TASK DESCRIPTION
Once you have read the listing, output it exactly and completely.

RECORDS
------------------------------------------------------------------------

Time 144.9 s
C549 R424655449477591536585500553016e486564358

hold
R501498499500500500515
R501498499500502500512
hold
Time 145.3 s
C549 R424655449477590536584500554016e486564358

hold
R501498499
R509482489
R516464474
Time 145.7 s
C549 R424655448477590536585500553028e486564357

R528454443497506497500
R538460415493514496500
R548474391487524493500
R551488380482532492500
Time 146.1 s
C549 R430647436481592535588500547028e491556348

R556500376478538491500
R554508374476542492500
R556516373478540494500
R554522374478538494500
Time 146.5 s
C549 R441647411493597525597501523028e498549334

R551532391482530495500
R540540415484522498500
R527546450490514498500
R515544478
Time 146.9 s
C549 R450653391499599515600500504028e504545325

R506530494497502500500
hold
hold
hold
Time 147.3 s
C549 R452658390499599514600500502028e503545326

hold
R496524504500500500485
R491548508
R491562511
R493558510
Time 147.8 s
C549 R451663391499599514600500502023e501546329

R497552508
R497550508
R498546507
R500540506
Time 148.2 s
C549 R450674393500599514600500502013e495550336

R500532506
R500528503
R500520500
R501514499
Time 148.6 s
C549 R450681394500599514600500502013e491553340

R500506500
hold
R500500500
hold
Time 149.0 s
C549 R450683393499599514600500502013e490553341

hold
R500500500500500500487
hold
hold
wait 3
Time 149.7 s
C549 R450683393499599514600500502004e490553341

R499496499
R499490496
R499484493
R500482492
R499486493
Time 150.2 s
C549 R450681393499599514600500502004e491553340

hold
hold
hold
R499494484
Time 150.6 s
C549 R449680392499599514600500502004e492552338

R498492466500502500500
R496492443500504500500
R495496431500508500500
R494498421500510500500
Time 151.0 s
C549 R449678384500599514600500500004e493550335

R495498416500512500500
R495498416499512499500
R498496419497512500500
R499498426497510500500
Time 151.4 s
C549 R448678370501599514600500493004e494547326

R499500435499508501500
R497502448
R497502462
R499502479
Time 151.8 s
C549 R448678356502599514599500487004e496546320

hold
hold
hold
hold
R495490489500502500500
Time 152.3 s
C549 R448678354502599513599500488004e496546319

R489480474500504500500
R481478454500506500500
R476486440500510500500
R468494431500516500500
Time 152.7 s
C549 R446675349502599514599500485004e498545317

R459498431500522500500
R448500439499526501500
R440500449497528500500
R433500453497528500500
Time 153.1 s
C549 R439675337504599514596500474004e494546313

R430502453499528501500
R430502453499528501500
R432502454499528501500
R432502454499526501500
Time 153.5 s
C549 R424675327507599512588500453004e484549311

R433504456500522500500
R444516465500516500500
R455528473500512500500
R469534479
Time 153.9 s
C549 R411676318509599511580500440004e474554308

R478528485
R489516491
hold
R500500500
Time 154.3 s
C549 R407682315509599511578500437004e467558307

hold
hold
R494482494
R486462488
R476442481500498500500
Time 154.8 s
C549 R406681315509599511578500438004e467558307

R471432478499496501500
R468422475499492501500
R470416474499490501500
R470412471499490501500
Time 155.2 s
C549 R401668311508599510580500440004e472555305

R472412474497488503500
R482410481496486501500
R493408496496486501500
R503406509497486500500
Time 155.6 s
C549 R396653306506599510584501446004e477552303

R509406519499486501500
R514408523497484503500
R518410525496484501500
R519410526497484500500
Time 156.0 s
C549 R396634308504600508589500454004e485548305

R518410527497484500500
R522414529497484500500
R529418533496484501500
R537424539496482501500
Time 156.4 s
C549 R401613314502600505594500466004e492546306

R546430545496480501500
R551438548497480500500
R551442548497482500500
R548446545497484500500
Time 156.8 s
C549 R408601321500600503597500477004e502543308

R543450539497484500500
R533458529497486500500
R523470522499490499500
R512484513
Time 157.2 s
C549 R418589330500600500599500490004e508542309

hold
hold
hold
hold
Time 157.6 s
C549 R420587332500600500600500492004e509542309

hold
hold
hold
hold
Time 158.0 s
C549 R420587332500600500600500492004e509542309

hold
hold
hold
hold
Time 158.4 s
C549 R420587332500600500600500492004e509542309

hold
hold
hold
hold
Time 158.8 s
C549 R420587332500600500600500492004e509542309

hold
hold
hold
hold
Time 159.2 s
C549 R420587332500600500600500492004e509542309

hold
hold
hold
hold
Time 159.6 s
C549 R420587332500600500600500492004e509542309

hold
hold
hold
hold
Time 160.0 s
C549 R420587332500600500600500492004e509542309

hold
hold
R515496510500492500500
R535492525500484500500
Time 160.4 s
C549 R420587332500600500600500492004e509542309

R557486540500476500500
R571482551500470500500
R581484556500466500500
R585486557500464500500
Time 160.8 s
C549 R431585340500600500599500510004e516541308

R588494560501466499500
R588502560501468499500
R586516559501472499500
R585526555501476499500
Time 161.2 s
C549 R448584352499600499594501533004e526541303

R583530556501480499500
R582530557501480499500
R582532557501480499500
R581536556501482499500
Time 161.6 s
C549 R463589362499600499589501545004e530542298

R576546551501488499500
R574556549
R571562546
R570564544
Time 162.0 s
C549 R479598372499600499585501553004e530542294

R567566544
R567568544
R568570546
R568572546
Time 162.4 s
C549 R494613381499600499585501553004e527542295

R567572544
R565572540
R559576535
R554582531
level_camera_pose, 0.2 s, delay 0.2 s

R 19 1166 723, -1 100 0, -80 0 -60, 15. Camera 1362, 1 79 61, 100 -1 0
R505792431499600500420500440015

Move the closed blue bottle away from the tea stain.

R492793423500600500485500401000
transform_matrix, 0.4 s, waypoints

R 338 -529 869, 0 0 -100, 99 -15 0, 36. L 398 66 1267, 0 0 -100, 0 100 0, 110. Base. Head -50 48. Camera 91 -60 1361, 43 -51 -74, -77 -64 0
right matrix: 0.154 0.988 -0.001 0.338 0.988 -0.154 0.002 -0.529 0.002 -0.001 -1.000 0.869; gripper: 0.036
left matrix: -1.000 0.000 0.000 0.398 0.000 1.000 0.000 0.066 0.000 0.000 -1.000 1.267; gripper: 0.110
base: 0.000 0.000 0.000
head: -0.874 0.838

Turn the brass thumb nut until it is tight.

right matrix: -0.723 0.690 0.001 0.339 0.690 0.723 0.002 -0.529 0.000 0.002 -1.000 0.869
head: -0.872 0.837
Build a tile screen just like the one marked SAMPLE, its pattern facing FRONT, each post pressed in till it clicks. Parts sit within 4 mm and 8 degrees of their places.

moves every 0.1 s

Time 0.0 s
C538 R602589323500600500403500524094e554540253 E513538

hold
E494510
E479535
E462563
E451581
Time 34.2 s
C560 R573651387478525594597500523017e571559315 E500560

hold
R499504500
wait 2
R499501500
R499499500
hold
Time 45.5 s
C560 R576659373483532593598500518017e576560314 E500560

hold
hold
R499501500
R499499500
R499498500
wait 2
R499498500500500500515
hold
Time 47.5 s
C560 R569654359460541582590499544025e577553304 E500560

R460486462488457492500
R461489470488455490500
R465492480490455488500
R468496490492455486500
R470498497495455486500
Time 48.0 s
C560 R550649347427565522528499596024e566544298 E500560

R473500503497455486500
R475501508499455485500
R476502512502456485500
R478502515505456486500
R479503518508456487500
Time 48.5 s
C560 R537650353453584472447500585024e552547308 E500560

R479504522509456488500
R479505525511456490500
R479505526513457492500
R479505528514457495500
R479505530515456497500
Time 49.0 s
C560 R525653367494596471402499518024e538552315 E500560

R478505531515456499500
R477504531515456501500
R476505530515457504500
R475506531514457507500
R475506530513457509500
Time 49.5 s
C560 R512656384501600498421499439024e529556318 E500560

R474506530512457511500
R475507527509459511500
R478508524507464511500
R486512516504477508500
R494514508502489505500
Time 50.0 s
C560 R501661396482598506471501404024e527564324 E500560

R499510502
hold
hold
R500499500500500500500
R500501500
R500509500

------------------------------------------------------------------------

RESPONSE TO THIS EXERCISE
Time 144.9 s
C549 R424655449477591536585500553016e486564358

hold
R501498499500500500515
R501498499500502500512
hold
Time 145.3 s
C549 R424655449477590536584500554016e486564358

hold
R501498499
R509482489
R516464474
Time 145.7 s
C549 R424655448477590536585500553028e486564357

R528454443497506497500
R538460415493514496500
R548474391487524493500
R551488380482532492500
Time 146.1 s
C549 R430647436481592535588500547028e491556348

R556500376478538491500
R554508374476542492500
R556516373478540494500
R554522374478538494500
Time 146.5 s
C549 R441647411493597525597501523028e498549334

R551532391482530495500
R540540415484522498500
R527546450490514498500
R515544478
Time 146.9 s
C549 R450653391499599515600500504028e504545325

R506530494497502500500
hold
hold
hold
Time 147.3 s
C549 R452658390499599514600500502028e503545326

hold
R496524504500500500485
R491548508
R491562511
R493558510
Time 147.8 s
C549 R451663391499599514600500502023e501546329

R497552508
R497550508
R498546507
R500540506
Time 148.2 s
C549 R450674393500599514600500502013e495550336

R500532506
R500528503
R500520500
R501514499
Time 148.6 s
C549 R450681394500599514600500502013e491553340

R500506500
hold
R500500500
hold
Time 149.0 s
C549 R450683393499599514600500502013e490553341

hold
R500500500500500500487
hold
hold
wait 3
Time 149.7 s
C549 R450683393499599514600500502004e490553341

R499496499
R499490496
R499484493
R500482492
R499486493
Time 150.2 s
C549 R450681393499599514600500502004e491553340

hold
hold
hold
R499494484
Time 150.6 s
C549 R449680392499599514600500502004e492552338

R498492466500502500500
R496492443500504500500
R495496431500508500500
R494498421500510500500
Time 151.0 s
C549 R449678384500599514600500500004e493550335

R495498416500512500500
R495498416499512499500
R498496419497512500500
R499498426497510500500
Time 151.4 s
C549 R448678370501599514600500493004e494547326

R499500435499508501500
R497502448
R497502462
R499502479
Time 151.8 s
C549 R448678356502599514599500487004e496546320

hold
hold
hold
hold
R495490489500502500500
Time 152.3 s
C549 R448678354502599513599500488004e496546319

R489480474500504500500
R481478454500506500500
R476486440500510500500
R468494431500516500500
Time 152.7 s
C549 R446675349502599514599500485004e498545317

R459498431500522500500
R448500439499526501500
R440500449497528500500
R433500453497528500500
Time 153.1 s
C549 R439675337504599514596500474004e494546313

R430502453499528501500
R430502453499528501500
R432502454499528501500
R432502454499526501500
Time 153.5 s
C549 R424675327507599512588500453004e484549311

R433504456500522500500
R444516465500516500500
R455528473500512500500
R469534479
Time 153.9 s
C549 R411676318509599511580500440004e474554308

R478528485
R489516491
hold
R500500500
Time 154.3 s
C549 R407682315509599511578500437004e467558307

hold
hold
R494482494
R486462488
R476442481500498500500
Time 154.8 s
C549 R406681315509599511578500438004e467558307

R471432478499496501500
R468422475499492501500
R470416474499490501500
R470412471499490501500
Time 155.2 s
C549 R401668311508599510580500440004e472555305

R472412474497488503500
R482410481496486501500
R493408496496486501500
R503406509497486500500
Time 155.6 s
C549 R396653306506599510584501446004e477552303

R509406519499486501500
R514408523497484503500
R518410525496484501500
R519410526497484500500
Time 156.0 s
C549 R396634308504600508589500454004e485548305

R518410527497484500500
R522414529497484500500
R529418533496484501500
R537424539496482501500
Time 156.4 s
C549 R401613314502600505594500466004e492546306

R546430545496480501500
R551438548497480500500
R551442548497482500500
R548446545497484500500
Time 156.8 s
C549 R408601321500600503597500477004e502543308

R543450539497484500500
R533458529497486500500
R523470522499490499500
R512484513
Time 157.2 s
C549 R418589330500600500599500490004e508542309

hold
hold
hold
hold
Time 157.6 s
C549 R420587332500600500600500492004e509542309

hold
hold
hold
hold
Time 158.0 s
C549 R420587332500600500600500492004e509542309

hold
hold
hold
hold
Time 158.4 s
C549 R420587332500600500600500492004e509542309

hold
hold
hold
hold
Time 158.8 s
C549 R420587332500600500600500492004e509542309

hold
hold
hold
hold
Time 159.2 s
C549 R420587332500600500600500492004e509542309

hold
hold
hold
hold
Time 159.6 s
C549 R420587332500600500600500492004e509542309

hold
hold
hold
hold
Time 160.0 s
C549 R420587332500600500600500492004e509542309

hold
hold
R515496510500492500500
R535492525500484500500
Time 160.4 s
C549 R420587332500600500600500492004e509542309

R557486540500476500500
R571482551500470500500
R581484556500466500500
R585486557500464500500
Time 160.8 s
C549 R431585340500600500599500510004e516541308

R588494560501466499500
R588502560501468499500
R586516559501472499500
R585526555501476499500
Time 161.2 s
C549 R448584352499600499594501533004e526541303

R583530556501480499500
R582530557501480499500
R582532557501480499500
R581536556501482499500
Time 161.6 s
C549 R463589362499600499589501545004e530542298

R576546551501488499500
R574556549
R571562546
R570564544
Time 162.0 s
C549 R479598372499600499585501553004e530542294

R567566544
R567568544
R568570546
R568572546
Time 162.4 s
C549 R494613381499600499585501553004e527542295

R567572544
R565572540
R559576535
R554582531
level_camera_pose, 0.2 s, delay 0.2 s

R 19 1166 723, -1 100 0, -80 0 -60, 15. Camera 1362, 1 79 61, 100 -1 0
R505792431499600500420500440015

Move the closed blue bottle away from the tea stain.

R492793423500600500485500401000
transform_matrix, 0.4 s, waypoints

R 338 -529 869, 0 0 -100, 99 -15 0, 36. L 398 66 1267, 0 0 -100, 0 100 0, 110. Base. Head -50 48. Camera 91 -60 1361, 43 -51 -74, -77 -64 0
right matrix: 0.154 0.988 -0.001 0.338 0.988 -0.154 0.002 -0.529 0.002 -0.001 -1.000 0.869; gripper: 0.036
left matrix: -1.000 0.000 0.000 0.398 0.000 1.000 0.000 0.066 0.000 0.000 -1.000 1.267; gripper: 0.110
base: 0.000 0.000 0.000
head: -0.874 0.838

Turn the brass thumb nut until it is tight.

right matrix: -0.723 0.690 0.001 0.339 0.690 0.723 0.002 -0.529 0.000 0.002 -1.000 0.869
head: -0.872 0.837
Build a tile screen just like the one marked SAMPLE, its pattern facing FRONT, each post pressed in till it clicks. Parts sit within 4 mm and 8 degrees of their places.

moves every 0.1 s

Time 0.0 s
C538 R602589323500600500403500524094e554540253 E513538

hold
E494510
E479535
E462563
E451581
Time 34.2 s
C560 R573651387478525594597500523017e571559315 E500560

hold
R499504500
wait 2
R499501500
R499499500
hold
Time 45.5 s
C560 R576659373483532593598500518017e576560314 E500560

hold
hold
R499501500
R499499500
R499498500
wait 2
R499498500500500500515
hold
Time 47.5 s
C560 R569654359460541582590499544025e577553304 E500560

R460486462488457492500
R461489470488455490500
R465492480490455488500
R468496490492455486500
R470498497495455486500
Time 48.0 s
C560 R550649347427565522528499596024e566544298 E500560

R473500503497455486500
R475501508499455485500
R476502512502456485500
R478502515505456486500
R479503518508456487500
Time 48.5 s
C560 R537650353453584472447500585024e552547308 E500560

R479504522509456488500
R479505525511456490500
R479505526513457492500
R479505528514457495500
R479505530515456497500
Time 49.0 s
C560 R525653367494596471402499518024e538552315 E500560

R478505531515456499500
R477504531515456501500
R476505530515457504500
R475506531514457507500
R475506530513457509500
Time 49.5 s
C560 R512656384501600498421499439024e529556318 E500560

R474506530512457511500
R475507527509459511500
R478508524507464511500
R486512516504477508500
R494514508502489505500
Time 50.0 s
C560 R501661396482598506471501404024e527564324 E500560

R499510502
hold
hold
R500499500500500500500
R500501500
R500509500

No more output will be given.